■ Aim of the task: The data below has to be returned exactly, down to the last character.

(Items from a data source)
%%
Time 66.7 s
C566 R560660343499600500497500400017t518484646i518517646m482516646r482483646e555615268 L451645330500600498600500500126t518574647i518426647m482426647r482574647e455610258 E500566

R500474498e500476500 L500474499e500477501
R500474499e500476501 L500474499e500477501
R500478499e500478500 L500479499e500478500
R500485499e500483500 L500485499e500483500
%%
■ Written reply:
Time 66.7 s
C566 R560660343499600500497500400017t518484646i518517646m482516646r482483646e555615268 L451645330500600498600500500126t518574647i518426647m482426647r482574647e455610258 E500566

R500474498e500476500 L500474499e500477501
R500474499e500476501 L500474499e500477501
R500478499e500478500 L500479499e500478500
R500485499e500483500 L500485499e500483500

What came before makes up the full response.